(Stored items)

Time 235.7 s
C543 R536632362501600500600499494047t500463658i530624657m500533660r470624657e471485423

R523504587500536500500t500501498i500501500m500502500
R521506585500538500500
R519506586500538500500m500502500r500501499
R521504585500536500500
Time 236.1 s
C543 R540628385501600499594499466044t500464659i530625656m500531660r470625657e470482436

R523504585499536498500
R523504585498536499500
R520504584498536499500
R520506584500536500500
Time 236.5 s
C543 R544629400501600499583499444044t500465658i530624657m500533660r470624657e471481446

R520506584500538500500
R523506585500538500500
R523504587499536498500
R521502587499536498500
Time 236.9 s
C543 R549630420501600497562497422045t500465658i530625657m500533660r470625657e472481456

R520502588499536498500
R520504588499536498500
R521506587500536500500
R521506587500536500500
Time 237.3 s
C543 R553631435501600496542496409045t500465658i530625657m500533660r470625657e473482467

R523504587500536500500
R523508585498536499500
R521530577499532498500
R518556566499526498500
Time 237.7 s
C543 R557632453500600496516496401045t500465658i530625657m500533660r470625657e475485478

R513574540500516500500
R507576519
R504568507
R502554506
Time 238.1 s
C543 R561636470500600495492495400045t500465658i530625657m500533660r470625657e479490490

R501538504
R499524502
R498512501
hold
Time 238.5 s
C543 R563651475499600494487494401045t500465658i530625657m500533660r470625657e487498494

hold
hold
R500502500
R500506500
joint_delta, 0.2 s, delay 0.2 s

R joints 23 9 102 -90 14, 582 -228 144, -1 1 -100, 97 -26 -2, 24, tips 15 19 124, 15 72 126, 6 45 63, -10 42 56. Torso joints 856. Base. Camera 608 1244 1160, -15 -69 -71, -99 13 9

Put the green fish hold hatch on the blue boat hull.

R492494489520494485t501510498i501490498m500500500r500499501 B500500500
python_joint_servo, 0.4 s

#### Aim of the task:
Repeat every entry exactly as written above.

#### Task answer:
Time 235.7 s
C543 R536632362501600500600499494047t500463658i530624657m500533660r470624657e471485423

R523504587500536500500t500501498i500501500m500502500
R521506585500538500500
R519506586500538500500m500502500r500501499
R521504585500536500500
Time 236.1 s
C543 R540628385501600499594499466044t500464659i530625656m500531660r470625657e470482436

R523504585499536498500
R523504585498536499500
R520504584498536499500
R520506584500536500500
Time 236.5 s
C543 R544629400501600499583499444044t500465658i530624657m500533660r470624657e471481446

R520506584500538500500
R523506585500538500500
R523504587499536498500
R521502587499536498500
Time 236.9 s
C543 R549630420501600497562497422045t500465658i530625657m500533660r470625657e472481456

R520502588499536498500
R520504588499536498500
R521506587500536500500
R521506587500536500500
Time 237.3 s
C543 R553631435501600496542496409045t500465658i530625657m500533660r470625657e473482467

R523504587500536500500
R523508585498536499500
R521530577499532498500
R518556566499526498500
Time 237.7 s
C543 R557632453500600496516496401045t500465658i530625657m500533660r470625657e475485478

R513574540500516500500
R507576519
R504568507
R502554506
Time 238.1 s
C543 R561636470500600495492495400045t500465658i530625657m500533660r470625657e479490490

R501538504
R499524502
R498512501
hold
Time 238.5 s
C543 R563651475499600494487494401045t500465658i530625657m500533660r470625657e487498494

hold
hold
R500502500
R500506500
joint_delta, 0.2 s, delay 0.2 s

R joints 23 9 102 -90 14, 582 -228 144, -1 1 -100, 97 -26 -2, 24, tips 15 19 124, 15 72 126, 6 45 63, -10 42 56. Torso joints 856. Base. Camera 608 1244 1160, -15 -69 -71, -99 13 9

Put the green fish hold hatch on the blue boat hull.

R492494489520494485t501510498i501490498m500500500r500499501 B500500500
python_joint_servo, 0.4 s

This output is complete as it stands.